Monday 23 March 2009

What a Difference



Well better late than never….

I hear that BBC is going to start showing The Wire soon. It’s seven years since the first one but like any classic it doesn't date and I only started watching a couple of months ago. It’ll be interesting to see if they leave the swearing in. The violence is sparse but as I said before, shocking.

The recent showing of Red Riding on Channel 4 brought into sharp relief for me the difference in quality of TV writing between here and the USA. I stuck with all six hours of that badly written over-stylised piece of crap in the hope that something would happen, it would all come together and everything would be explained.
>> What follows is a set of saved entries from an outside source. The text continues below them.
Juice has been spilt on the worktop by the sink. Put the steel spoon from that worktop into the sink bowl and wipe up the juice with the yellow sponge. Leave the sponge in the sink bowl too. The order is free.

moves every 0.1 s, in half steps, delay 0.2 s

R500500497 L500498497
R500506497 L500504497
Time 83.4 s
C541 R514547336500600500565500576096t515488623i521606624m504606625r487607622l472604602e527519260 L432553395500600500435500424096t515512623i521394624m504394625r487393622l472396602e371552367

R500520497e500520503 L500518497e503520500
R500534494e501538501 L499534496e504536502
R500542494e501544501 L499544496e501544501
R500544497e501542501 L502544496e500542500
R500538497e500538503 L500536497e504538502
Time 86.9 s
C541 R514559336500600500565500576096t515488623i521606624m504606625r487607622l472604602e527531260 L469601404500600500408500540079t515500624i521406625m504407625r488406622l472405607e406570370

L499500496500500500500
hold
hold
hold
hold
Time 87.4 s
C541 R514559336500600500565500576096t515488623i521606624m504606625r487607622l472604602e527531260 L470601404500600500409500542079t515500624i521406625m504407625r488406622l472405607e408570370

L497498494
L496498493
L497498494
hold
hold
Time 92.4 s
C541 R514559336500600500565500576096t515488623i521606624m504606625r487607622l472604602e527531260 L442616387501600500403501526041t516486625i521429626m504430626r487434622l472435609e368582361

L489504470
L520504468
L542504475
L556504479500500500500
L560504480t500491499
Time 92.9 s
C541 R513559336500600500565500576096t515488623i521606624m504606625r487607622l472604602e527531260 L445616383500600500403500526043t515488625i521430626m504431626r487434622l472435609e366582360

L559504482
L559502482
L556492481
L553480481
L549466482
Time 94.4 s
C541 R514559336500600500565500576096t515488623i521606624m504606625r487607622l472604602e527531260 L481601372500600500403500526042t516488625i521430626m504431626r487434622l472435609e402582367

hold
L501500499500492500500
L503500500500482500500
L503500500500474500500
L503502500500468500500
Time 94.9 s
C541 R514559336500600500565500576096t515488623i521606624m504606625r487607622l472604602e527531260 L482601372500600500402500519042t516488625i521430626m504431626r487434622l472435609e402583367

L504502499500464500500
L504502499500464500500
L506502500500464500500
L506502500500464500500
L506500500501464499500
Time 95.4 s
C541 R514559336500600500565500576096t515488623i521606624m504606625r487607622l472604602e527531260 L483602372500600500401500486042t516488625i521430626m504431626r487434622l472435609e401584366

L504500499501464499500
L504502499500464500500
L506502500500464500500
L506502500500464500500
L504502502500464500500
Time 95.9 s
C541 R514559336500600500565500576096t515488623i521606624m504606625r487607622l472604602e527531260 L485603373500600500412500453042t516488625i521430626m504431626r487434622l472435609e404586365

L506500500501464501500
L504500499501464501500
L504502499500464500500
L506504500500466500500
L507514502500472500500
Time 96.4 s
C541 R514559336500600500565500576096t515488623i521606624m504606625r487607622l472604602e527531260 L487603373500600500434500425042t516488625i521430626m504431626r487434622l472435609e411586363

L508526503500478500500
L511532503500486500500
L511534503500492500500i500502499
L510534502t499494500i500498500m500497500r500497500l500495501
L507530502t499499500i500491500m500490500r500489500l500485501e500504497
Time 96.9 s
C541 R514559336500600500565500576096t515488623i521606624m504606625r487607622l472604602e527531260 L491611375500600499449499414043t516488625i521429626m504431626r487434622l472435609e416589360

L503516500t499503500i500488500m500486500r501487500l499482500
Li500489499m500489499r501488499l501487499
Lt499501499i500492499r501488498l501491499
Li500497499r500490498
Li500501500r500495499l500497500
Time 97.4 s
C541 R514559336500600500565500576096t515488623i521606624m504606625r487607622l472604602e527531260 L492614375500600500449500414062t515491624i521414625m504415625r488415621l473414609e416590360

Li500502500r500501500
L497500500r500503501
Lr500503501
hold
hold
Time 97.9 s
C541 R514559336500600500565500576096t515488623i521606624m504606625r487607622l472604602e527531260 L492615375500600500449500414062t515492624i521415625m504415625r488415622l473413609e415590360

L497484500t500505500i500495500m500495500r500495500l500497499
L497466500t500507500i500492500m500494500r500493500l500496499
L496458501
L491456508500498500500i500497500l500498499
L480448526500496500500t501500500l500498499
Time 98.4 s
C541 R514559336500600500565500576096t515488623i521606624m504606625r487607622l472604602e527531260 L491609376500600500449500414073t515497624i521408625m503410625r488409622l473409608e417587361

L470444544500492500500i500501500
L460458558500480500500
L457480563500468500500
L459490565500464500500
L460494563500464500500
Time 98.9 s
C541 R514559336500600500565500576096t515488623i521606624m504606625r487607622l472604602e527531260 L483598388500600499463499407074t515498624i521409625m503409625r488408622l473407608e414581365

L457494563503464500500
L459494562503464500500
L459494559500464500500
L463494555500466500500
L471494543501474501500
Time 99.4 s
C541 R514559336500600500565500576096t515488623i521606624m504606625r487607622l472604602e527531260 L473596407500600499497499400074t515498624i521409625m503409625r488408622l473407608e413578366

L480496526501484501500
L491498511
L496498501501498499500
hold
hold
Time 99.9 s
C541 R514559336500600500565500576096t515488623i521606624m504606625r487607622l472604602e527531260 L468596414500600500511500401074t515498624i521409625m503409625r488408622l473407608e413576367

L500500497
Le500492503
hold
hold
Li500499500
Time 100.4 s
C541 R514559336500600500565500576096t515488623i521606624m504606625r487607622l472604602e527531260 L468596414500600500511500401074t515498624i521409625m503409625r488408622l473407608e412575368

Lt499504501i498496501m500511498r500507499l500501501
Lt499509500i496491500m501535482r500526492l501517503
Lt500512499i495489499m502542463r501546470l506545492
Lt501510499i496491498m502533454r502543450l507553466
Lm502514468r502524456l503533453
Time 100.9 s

Now I don’t think I’m particularly thick, but the one rule about a whodunit is that you should care who in fact done it. The other rule about drama writing is that if you do leave gaps in the dialogue, you should at least show some visual information. Nothing of the kind was offered here. You felt from the start that you’d come in half way.

You didn’t care about any of the characters (unlike The Wire where everyone was interesting and you wanted to know more). These people were one-dimensional, nasty pieces of work. What a dark view this man has of the world! I regard myself as somewhat of a cynic, but this guy needs therapy.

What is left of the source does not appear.